Jackson ha portato con sé la rivista per mostrarla a un cliente: un esempio, dice, di come si gestisce una crisi di pubbliche relazioni con intelligenza. «Lei non si è scusata, ha ironizzato sulla situazione. Nell’intervista ha parlato dei suoi problemi di salute mentale, e altre persone raccontano che è stata vittima di violenza domestica. Perciò copre davvero tutti gli aspetti», spiega. (L’ex fidanzato di Lisa “Left Eye” Lopes era stato accusato di aggressione aggravata dopo una lite, anche se il caso fu poi archiviato.)

Mitchell Jackson specialista in pubbliche relazioni in situazioni di crisi ritiene che Reddit sia importante quanto i...

Davanti a una tazza di tè e a un toast all’avocado, Jackson mi racconta della sua infanzia nel Sud della Florida, in un quartiere popolato da figure eccentriche: una drag queen, uno sceriffo finito in carcere per appropriazione indebita, «una lesbica con una gamba sola». Sua madre gestiva un negozio di animali accusato di rifornirsi da allevamenti intensivi. Per difendersi dagli attivisti della PETA che stazionavano regolarmente fuori dal negozio, aveva utilizzato una strategia provocatoria: organizzava zoo didattici rivolti ai membri dell’associazione e pagava senzatetto e adolescenti per contestarli. «Quello è stato il mio primo corso intensivo di PR in situazioni di crisi», dice Jackson. In seguito, ha lavorato per Vice, da cui è stato licenziato dopo che alcune e-mail finite su BuzzFeed hanno rivelato come avesse contattato influencer di destra quali Milo Yiannopoulos per ripubblicare contenuti della testata. Secondo Jackson, era stato un incarico ricevuto dai colleghi per aumentare il traffico. (Come giornalista era, a modo suo, efficace. «Era bravo a procurarsi informazioni, e ovviamente non aveva alcuna etica», mi ha detto un ex collega di Vice).

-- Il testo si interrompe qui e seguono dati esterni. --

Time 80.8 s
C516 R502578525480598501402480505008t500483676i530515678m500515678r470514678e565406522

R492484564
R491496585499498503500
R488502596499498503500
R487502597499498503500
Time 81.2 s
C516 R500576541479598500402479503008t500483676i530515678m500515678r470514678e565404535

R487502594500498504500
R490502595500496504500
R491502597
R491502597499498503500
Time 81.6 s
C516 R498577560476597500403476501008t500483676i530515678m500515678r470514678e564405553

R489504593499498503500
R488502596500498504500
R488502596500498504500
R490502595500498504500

Jackson considera il suo lavoro una «vocazione dotata di una propria etica». Dice di rifiutare incarichi che prevedano di «diffamare le persone senza motivo» e promette che «lotterà fino alla fine del mondo» in difesa dei suoi clienti. «Chiedi a qualsiasi addetto stampa che abbia attaccato i miei clienti e ti dirà che li ho battuti», afferma. «Loro hanno perso. Io ho vinto, in parte perché conosco i media, ma anche perché ho un’etica».

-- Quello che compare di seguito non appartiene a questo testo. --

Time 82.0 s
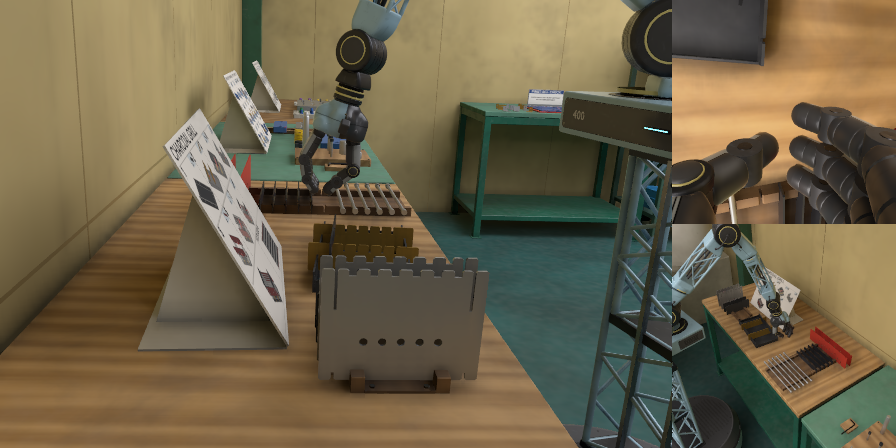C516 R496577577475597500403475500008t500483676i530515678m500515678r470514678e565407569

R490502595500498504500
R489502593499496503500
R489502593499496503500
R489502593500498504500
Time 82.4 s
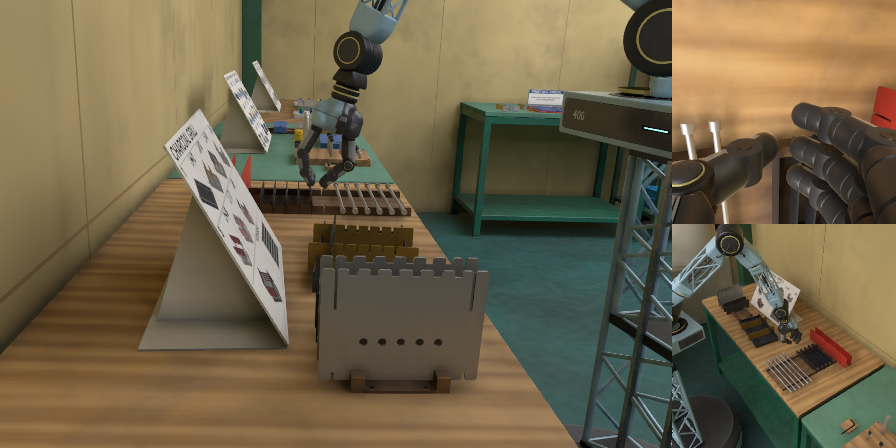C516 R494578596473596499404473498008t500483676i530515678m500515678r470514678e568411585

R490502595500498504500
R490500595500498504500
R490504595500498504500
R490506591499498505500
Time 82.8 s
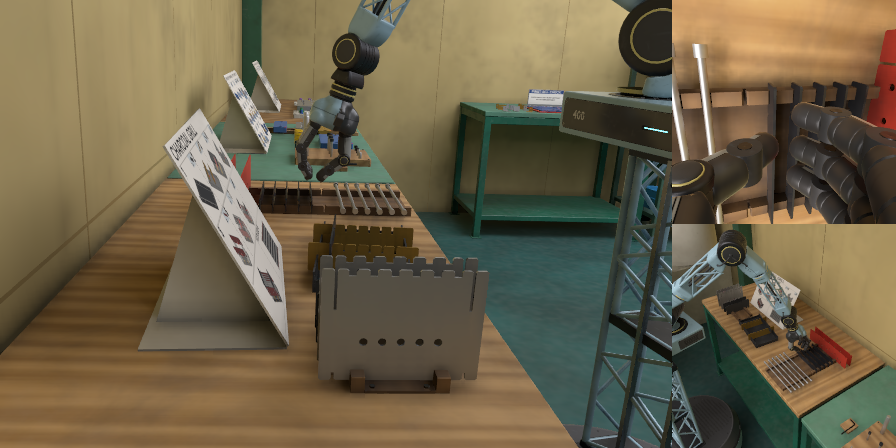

L’esperienza del licenziamento, o «cancellazione» come lui la definisce, lo ha reso particolarmente adatto a lavorare con persone travolte dalle crisi. «Israele è il cliente dei miei sogni», afferma. Ha qualche consiglio da offrire allo Stato in questo momento? «Non do consigli gratis!», risponde. (Più tardi, mi invia un’e-mail chiedendomi di chiarire che non approva la violenza). La sua agenzia, BCC Communications, si presenta come “un’azienda di comunicazione strategica per un nuovo ambiente mediatico”. Tra i clienti figurano Candace Owens, l’influencer conservatrice Brett Cooper, il podcaster di sinistra Adam Friedland, la scrittrice e attivista queer Sarah Schulman, l’autrice e influencer Caroline Calloway e Maya Henry, ex fidanzata della star degli One Direction, Liam Payne. Jackson racconta che, quando Liam Payne è morto lo scorso autunno, TMZ lo ha subito contattato. Il sito sperava che potesse convincere Maya Henry, sua cliente, a identificare il corpo nelle fotografie in loro possesso.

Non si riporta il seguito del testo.